With respect to FID, we haven’t given a data on that and we continue to do the feed work on the plant, the plant site. We continue to work with the government of British Columbia. We are encouraged by the recent news that’s come out of there with respect to how they want to treat LNG in taxes, but our primary focus up there is really the appraisal and the delineation work that we’ve got going on in the Liard Basin.” Chevron further states in the latest version of the Kitimat Project Overview on its website that “a Final Investment Decision for the proposed Kitimat LNG project will require a stable and competitive fiscal framework, greater cost and project execution certainty, additional First Nations support, and firm LNG sales agreements.”
The British Columbia government is certainly trying to do its part to help make the proposed LNG projects in its province a reality. In October 2014, provincial Finance Minister Mike de Jong pared the rate of a special tax on LNG export terminals down to 3.5% of net or after-expense revenue from 7% proposed last spring. As originally announced, the LNG export tax would be held down to a nominal 1.5% of terminals' net revenues until capital costs of building them are paid off. The policy sets a target of eventually regaining lost ground by raising the rate to 5%, but not until 2037.
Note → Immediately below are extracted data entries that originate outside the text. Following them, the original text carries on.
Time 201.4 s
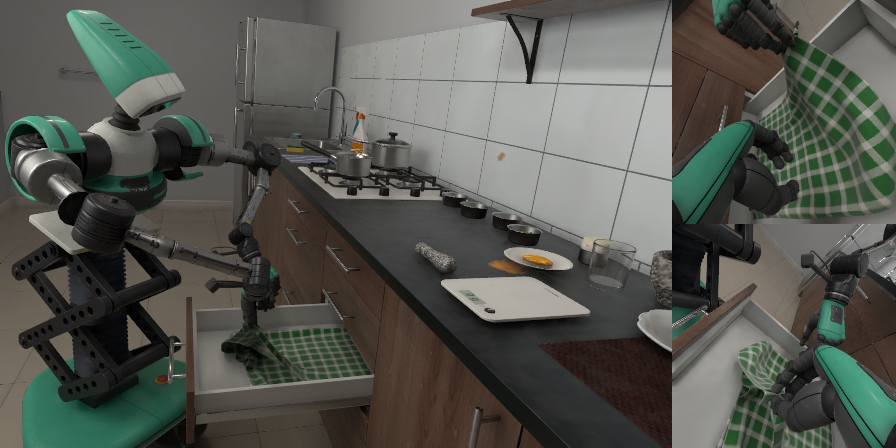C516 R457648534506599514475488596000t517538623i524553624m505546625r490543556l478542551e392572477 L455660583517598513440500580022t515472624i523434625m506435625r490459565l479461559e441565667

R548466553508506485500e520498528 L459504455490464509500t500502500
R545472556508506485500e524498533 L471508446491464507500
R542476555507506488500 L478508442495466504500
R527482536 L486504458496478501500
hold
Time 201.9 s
The finance minister also outlined a forthcoming credit against general corporate taxes for "any LNG income taxpayer that has a permanent establishment in BC." Details remain sketchy. But the policy sets the highest rewards for terminal project sponsors that generate the greatest levels of northern BC gas drilling and production. "This credit will be calculated based on the natural gas acquired for an LNG facility," the government stated. "The credit will have the effect of reducing the provincial corporate income tax rate from 11% to as low as 8% for that company."
Provincial estimates of tax revenues from the first 10 years of operations by a typical LNG export terminal have been dropped to C$800 million ($712 million) from a forecast last spring of C$1.5 billion ($1.3 billion).
Two other potential catalysts for Horn River production could be the continued growth of Canadian Oilsands production, which requires a significant amount of natural gas, as well as any gas-to-liquids (GTL) projects that may be planned in the future. However, the latter option may not be imminent, especially since Sasol has already shelved a proposal to build a GTL project in the Montney Shale.